Researchers in the company’s Asia and U.S. labs said that
their system achieved human parity on
a commonly used test set of news stories, called newstest2017, which was developed by a group of industry
and academic partners and released at a research conference called WMT17 last
fall. To ensure the results were both
accurate and on par with what people would have done, the team hired external bilingual
human evaluators, who compared Microsoft’s results to two independently
produced human reference translations.
Xuedong Huang, a technical fellow in charge of
Microsoft’s speech, natural language and machine translation efforts, called it
a major milestone in one of the most challenging natural language processing
tasks. “Hitting human parity in a machine translation task is a dream that all
of us have had,” Huang said. “We just didn’t realize we’d be able to hit it so
soon.”
Huang, who also led the group that recently achieved human parity in a conversational
speech recognition task, said the translation milestone was
especially gratifying because of the possibilities it has for helping people
understand each other better. “The pursuit of removing language barriers to
help people communicate better is fantastic,” he said. “It’s very, very
rewarding.”
Machine translation is a problem researchers have worked
on for decades – and, experts say, for much of that time many believed human
parity could never be achieved. Still, the researchers cautioned that the
milestone does not mean that machine translation is a solved problem.
Ming Zhou, assistant managing director of Microsoft
Research Asia and head of a natural language processing group that worked on
the project, said that the team was thrilled to achieve the human parity
milestone on the dataset. But he cautioned that there are still many challenges
ahead, such as testing the system on real-time news stories.
Arul Menezes, partner research manager of Microsoft’s
machine translation team, said the team set out to prove that its systems could
perform about as well as a person when it used a language pair – Chinese and
English – for which there is a lot of data, on a test set that includes the
more commonplace vocabulary of general interest news stories.
"Given the best-case situation as far as data and availability of resources goes, we wanted to find out if we could actually match the performance of a professional human translator," said Menezes who helped lead the project.
Menezes said the research team can apply the technical
breakthroughs they made for this achievement to Microsoft’s commercially
available translation products in multiple languages. That will pave the way
for more accurate and natural-sounding translations across other languages and
for texts with more complex or niche vocabulary.
DUAL LEARNING, DELIBERATION, JOINT TRAINING
AND AGREEMENT REGULARIZATION
Although academic and industry researchers have worked on
translation for years, they’ve recently achieved substantial breakthroughs by
using a method of training AI systems called deep neural networks. That has
allowed them to create more fluent, natural-sounding translations that take
into account an even broader context than the previous approach, known as
statistical machine translation.
To reach the human parity milestone on this dataset,
three research teams in Microsoft’s Beijing and Redmond, Washington, research
labs worked together to add a number of other training methods that would make
the system more fluent and accurate. In many cases, these new methods mimic how
people improve their own work iteratively, by going over it again and again
until they get it right.
“Much of our research is really inspired by how we humans
do things,” said Tie-Yan Liu, a principal research manager with Microsoft
Research Asia in Beijing, who leads a machine learning team that worked on this
project.
One method they used is dual learning.
Think of this as a way of fact-checking the system’s work: Every time they sent
a sentence through the system to be translated from Chinese to English, the
research team also translated it back from English to Chinese. That’s similar
to what people might do to make sure that their automated translations were
accurate, and it allowed the system to refine and learn from its own mistakes.
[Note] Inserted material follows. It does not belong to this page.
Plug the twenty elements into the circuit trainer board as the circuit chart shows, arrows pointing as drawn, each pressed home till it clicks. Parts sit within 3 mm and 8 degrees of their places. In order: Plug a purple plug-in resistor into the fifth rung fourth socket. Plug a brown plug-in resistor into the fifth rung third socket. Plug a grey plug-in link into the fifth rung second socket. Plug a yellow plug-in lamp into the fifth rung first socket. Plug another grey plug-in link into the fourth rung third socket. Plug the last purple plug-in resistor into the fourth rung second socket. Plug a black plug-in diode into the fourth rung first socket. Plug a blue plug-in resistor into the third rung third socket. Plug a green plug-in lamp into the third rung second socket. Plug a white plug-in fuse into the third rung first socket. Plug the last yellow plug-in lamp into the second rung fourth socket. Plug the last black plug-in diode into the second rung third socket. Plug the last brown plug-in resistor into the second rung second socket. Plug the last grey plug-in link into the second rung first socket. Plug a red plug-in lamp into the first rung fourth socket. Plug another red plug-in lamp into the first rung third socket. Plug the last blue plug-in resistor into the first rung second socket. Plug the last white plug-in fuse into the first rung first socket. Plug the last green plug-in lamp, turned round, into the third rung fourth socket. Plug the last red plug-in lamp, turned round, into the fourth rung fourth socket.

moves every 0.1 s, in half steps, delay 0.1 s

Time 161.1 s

Dual learning, which was developed by the Microsoft research team, also can be
used to improve results in other AI tasks.
Another method, called deliberation networks, is
similar to how people edit and revise their own writing by going through it
again and again. The researchers taught the system to repeat the process of
translating the same sentence over and over, gradually refining and improving
the response.
The researchers also developed two new techniques to
improve the accuracy of their translations, Zhou said.
One technique, called joint training,
was used to iteratively boost the English-to-Chinese and Chinese-to-English
translation systems. With this method, the English-to-Chinese translation
system translates new English sentences into Chinese in order to obtain new
sentence pairs. Those are then used to augment the training dataset that is
going in the opposite direction, from Chinese to English. The same procedure is
then applied in the other direction. As they converge, the performance of both
systems improves.
Another technique is called agreement regularization.
With this method, the translation can be generated by having the system read
from left to right or from right to left. If these two translation techniques
generate the same translation, the result is considered more trustworthy than
if they don’t get the same results. The method is used to encourage the systems
to generate a consensus translation.
Zhou said he expects these methods and techniques to be
useful for improving machine translation in other languages and situations as
well. He said they also could be used to make other AI breakthroughs beyond
translation. “This is an area where machine translation research can apply to
the whole field of AI research,” he said.
NO ‘RIGHT’ ANSWER
The test set the team used to reach the human parity
milestone includes about 2,000 sentences from a sample of online newspapers
that have been professionally translated.
Microsoft ran multiple evaluation rounds on the test set,
randomly selecting hundreds of translations for evaluation each time. To verify
that Microsoft’s machine translation was as good as a person’s translation, the
company went beyond the specifications of the test set and hired a group of
outside bilingual language consultants to compare Microsoft’s results against
manually produced human translations.
The method of verifying the results highlights the
complexity of teaching systems to translate accurately. With other tasks, such
as speech recognition, it’s pretty straightforward to tell if a system is
performing as well as a person, because the ideal result will be the exact same
for a person and a machine. Researchers call that a pattern recognition task.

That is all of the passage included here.